Выбрать главу

IV. "Да, кто они? Я, сын усталых..."

Да, кто они? Я, сын усталых, Сын злых сомнений, снов и мук, Я выраженье угадал их И обнял их, как брат и друг. Рука ваятеля хотела Создать дух зла… Но в те года Считались злом желанья тела И дух боролся с ним тогда. Тот дух, что ведал мних безвестный, Крестом на плитах лежа ниц, Что после в готике небесной Дал неуклонность, высь и шпиц. Страстей людских обожествленья, Рой гномов, фавнов и дриад, Обезобразило стремленье Творцов готических громад: Не жил монах — он лишь молился, Он не любил – он лишь страдал, И фавн в химеру превратился, В начало дьявольских начал. И, побежденный новым богом, Забытый бог, великий Пан, На храме каменном и строгом Согнул зверино-гордый стан. Но жив бог Пан, дух первобытной, Звериной истины лесов! Он шелестит повсюду, скрытный, Граненный ложью городов. Он лицемерьем искалечен, Греховен в мыслях и делах, Но в душах всех един и вечен На самых властных глубинах.

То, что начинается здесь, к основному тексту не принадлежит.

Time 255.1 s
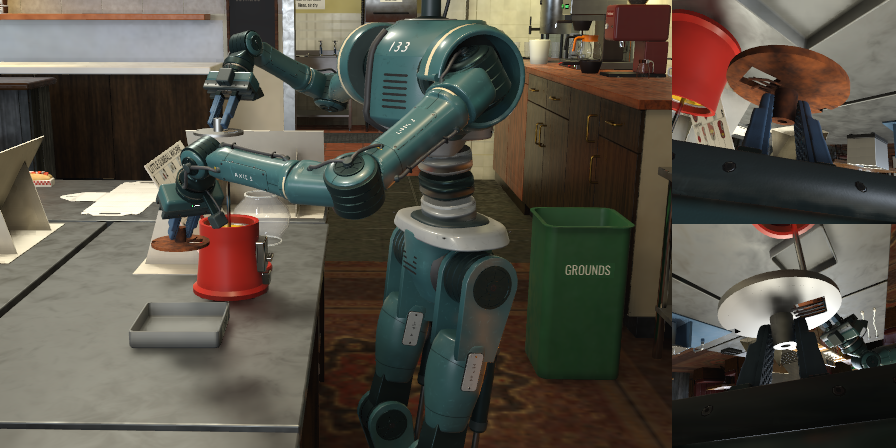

И в храме сердца, рядом с верой, С познаньем, истиной, добром, Веселый фавн наш стал химерой, Проклятьем нашим и ярмом. Да, потому химеры гадки И потому они близки: То наших помыслов загадки, Всей нашей жизни и тоски. Изумлены они, лесные, Ненужной ложью наших дней, Но всё же их улыбки злые Горды победою своей. Они повсюду торжествуют Над храмом, мыслью и толпой, Но, как и мы, они тоскуют По дебри шепчущей лесной. Прикован к лжи и камням зданий, Я рвусь, как вы, химеры, в глушь, Я в вас влюблен, как в злость желаний Лесных, преступных наших душ.

ОЛАФ

Посвящается Г. А. Энгельгардту

Славные викинги ярла Гаральда Брагу пьют с девами. Тешат восторженно ярла три скальда Песней напевами. Шкуры, оружие, золото, ткани, Люди громоздкие, Грубые лица со шрамами брани, Волосы жесткие. Целых быков истребляются груды; Чаши – глубокие. Девушки дики, стройны, полногруды, Голубоокие. Девы твеменнингом [2] викингов тешат С жестами смелыми, Кудри их рыжие пальцами чешут Тонкими, белыми… Хвалятся гости скитаньем по сечам, Морю опасному… Только Олафу похвастаться нечем, Отроку страстному. Молвил дан Бьерн Кнуту Грорику дану Голосом молота: «Я захочу, так на шнеке достану Бочками золото». Молвил Кнут Грорик в ответ, негодуя: «Это ли доблести? Я захочу, на мече принесу я Целые области!» Пальноке молвил им: «Храбрые даны, Берсерки [3] сильные! Это ничтожно – и злато, и страны, Златом обильные. Но среди льдов, где живет, завывая, Вьюга мятежная, Есть одна девушка – Хельга младая, Дивная, нежная… Очи задумчивы, губы сомкнуты, Затосковавшие… Длинных волос золотистые путы, Руки упавшие… Альбы-кобольды пути к ней из виду Скрыли за тучею; Фритьоф туда не провел бы Элиду [4] С гридьбой могучею. Много там викингов наших пропало В тяжком бессилии, И не снесли их дыханье в Валгалу Девы валькирии. Не побороть вам и горы, и реки, Стужу жестокую. Грорик и Бьерн! Не добыть вам вовеки Хельгу далекую». Пальноке оба смолчали с досадой, Как поседелому. Смерть? Но Валгала должна быть наградой Воину смелому! Чаши звенят и сливаются губы, Губы-проворницы… Только Олаф, рассмеявшись сквозь зубы, Вышел из горницы. Стукнул сердито он лыжу об лыжу; Ночь была снежная. «Сгину во льдах или Хельгу увижу, Девушку нежную!» Темь была черная, в яростной злобе Ветер визжал… Викинг дохою мелькнул на сугробе… Так и пропал.